Le vaccin contre le méningocoque C est obligatoire en Espagne.
Types
Les méningites se divisent en :
Méningites virales
Ce type a un pronostic léger et dans la plupart des cas ne nécessite pas de traitement, le patient guérit de lui-même. Elles ne laissent généralement pas de séquelles et ne nécessitent ni vaccin ni prophylaxie.
Méningites bactériennes
La méningite bactérienne est grave et nécessite l’hospitalisation du patient. Elle peut laisser des séquelles cérébrales et peut conduire au décès, même sous traitement.
Les méningites bactériennes les plus fréquentes sont :
- Méningocoque B.
- Méningocoque C.
- Haemophilus influenzae type b ( Hib).
- Pneumocoque.
Diagnostic
« En général, on peut dire que la méningite est une maladie très difficile à diagnostiquer à ses premiers stades, où le traitement serait beaucoup plus efficace, et plus facile à diagnostiquer une fois qu’elle s’est développée, moment où le traitement est moins efficace », explique Roi Piñeiro Pérez, chef du Service de Pédiatrie de l’Hôpital Général de Villalba (Madrid) et membre du Comité des Médicaments de l’Association Espagnole de Pédiatrie (AEP).
Le diagnostic de la méningite bactérienne se fait en analysant un échantillon de liquide céphalo-rachidien (du canal rachidien). Cet échantillon est prélevé par une ponction lombaire.
De plus, le spécialiste peut demander d’autres tests pour le confirmer, tels qu’une échographie ou une tomodensitométrie (CT) qui permettent de déterminer s’il existe un abcès responsable de la méningite.
Traitements
La plupart des personnes souffrant d’une méningite virale guérit sans problème.
Pour la méningite bactérienne, le traitement consiste en soins hospitaliers spécifiques et une antibiothérapie intensive.
D’autres soins qui peuvent être prescrits au patient incluent l’administration de liquides par voie intraveineuse et des médicaments pour traiter les lésions associées qui peuvent apparaître, comme l’œdème cérébral, le choc ou les crises épileptiques.
Un diagnostic précoce et une assistance rapide d’un spécialiste sont indispensables. Dans certains cas, la maladie évolue avec une intensité importante ou touche des personnes au système immunitaire affaibli et peut conduire à des issues fatales.
Autres données
Complications et séquelles
Si le diagnostic de méningite est tardif ou si le patient ne reçoit pas le traitement adéquat, cette maladie peut provoquer des lésions et des séquelles.
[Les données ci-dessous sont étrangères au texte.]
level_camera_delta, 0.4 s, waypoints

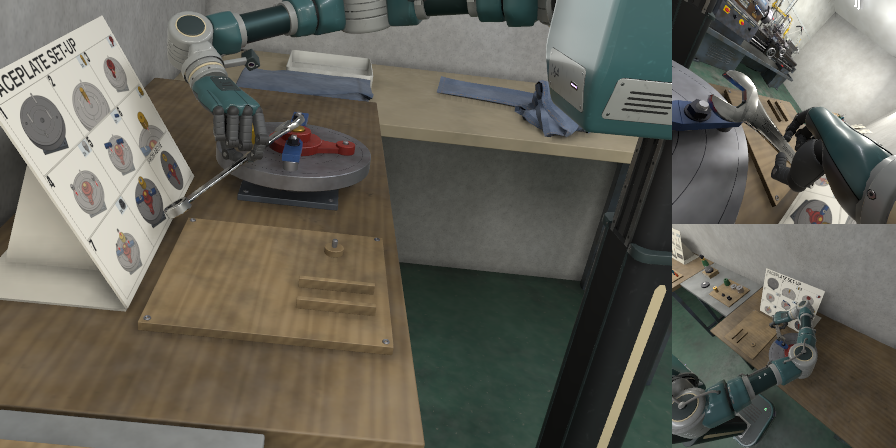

Les plus marquantes sont :
- Surdité (hipacuose).
- Hydrocéphalie.
- Convulsions.
- Saignement sous-dural.
- Dano cérébral.
- Œdème cérébral.
- Trombose des sinus veineux.
- Paralysie des nerfs crâniens.
- Crises épileptiques.
- Choc septique.
- Insuffisance rénale.
Méningites en période de pandémie de coronavirus
Journée mondiale de la méningite
À propos de l'auteur
Dr Jean-Pascal Del Bano
Médecin spécialiste en biologie clinique, cofondateur du groupe Le Guide Santé, le Dr Jean-Pascal Del Bano est le directeur de la rédaction du site Le Guide Santé. Après un parcours dans divers domaines complémentaires de la santé (laboratoire de biologie médicale, direction médicale de cliniques, centre de rééducation cardiaque), il a acquis une très bonne connaissance du monde de la santé et notamment du secteur hospitalier. Le Dr Del Bano a également été médecin responsable du traitement de données de plusieurs palmarès des hôpitaux édités dans la presse écrite et numérique.